Tes apa saja yang diperlukan untuk hipertiroidisme

Hipertiroidisme adalah singkatan dari hipertiroidisme. Tes yang biasanya perlu dilakukan oleh pasien hipertiroidisme meliputi tes fungsi tiroid, tes tingkat penyerapan yodium 131, tes antibodi terkait tiroid, ultrasonografi, pemindaian radionuklida tiroid, dan lain-lain.
1. Tes fungsi tiroid: termasuk hormon perangsang tiroid darah (TSH), tiroksin bebas (FT4), triiodotironin bebas (FT3), ketiga indeks ini merupakan indeks yang lebih disukai untuk mengevaluasi fungsi tiroid.
2. Tes tingkat penyerapan yodium 131: metode ini sekarang terutama digunakan untuk identifikasi penyebab tirotoksikosis, jenis hipertiroidisme tirotoksikosis kadar hormon tiroid serum meningkat, sementara tingkat penyerapan yodium 131 juga meningkat.
3. Tes antibodi terkait tiroid: termasuk antibodi reseptor hormon tiroid dan antibodi perangsang tiroid.

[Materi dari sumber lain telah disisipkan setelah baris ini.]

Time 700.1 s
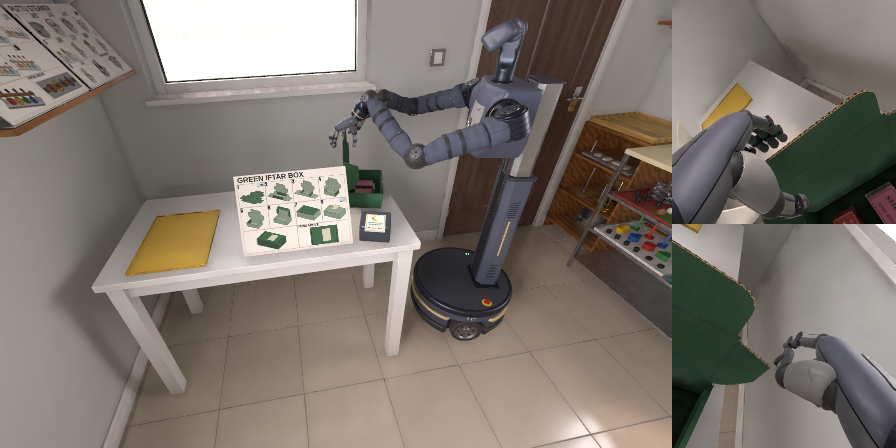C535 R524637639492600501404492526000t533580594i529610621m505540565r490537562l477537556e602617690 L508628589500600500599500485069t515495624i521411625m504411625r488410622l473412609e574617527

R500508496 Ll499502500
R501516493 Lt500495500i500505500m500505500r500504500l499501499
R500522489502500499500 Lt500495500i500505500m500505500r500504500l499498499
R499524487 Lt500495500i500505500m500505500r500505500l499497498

4. Ultrasonografi: Sinyal aliran darah tirotoksikosis yang ditingkatkan yang disebabkan oleh hipertiroidisme didistribusikan dengan cara seperti lembaran, yang dapat dibedakan dari gambar tirotoksikosis yang disebabkan oleh peradangan dan kerusakan kelenjar tiroid, dan menggantikan peran pemindaian isotop pada kelenjar tiroid.
5. Pemindaian radionuklida tiroid: terutama digunakan untuk diagnosis banding hipertiroidisme, seperti adenoma kelenjar tiroid yang berfungsi tinggi secara otonom, dengan sejumlah besar nuklida yang terkonsentrasi di area tumor, dan tidak ada penyerapan nuklida di jaringan tiroid di luar area tumor dan kelenjar tiroid kontralateral.
Dianjurkan agar pasien dengan hipertiroidisme pergi ke rumah sakit tepat waktu dan dirawat di bawah bimbingan dokter.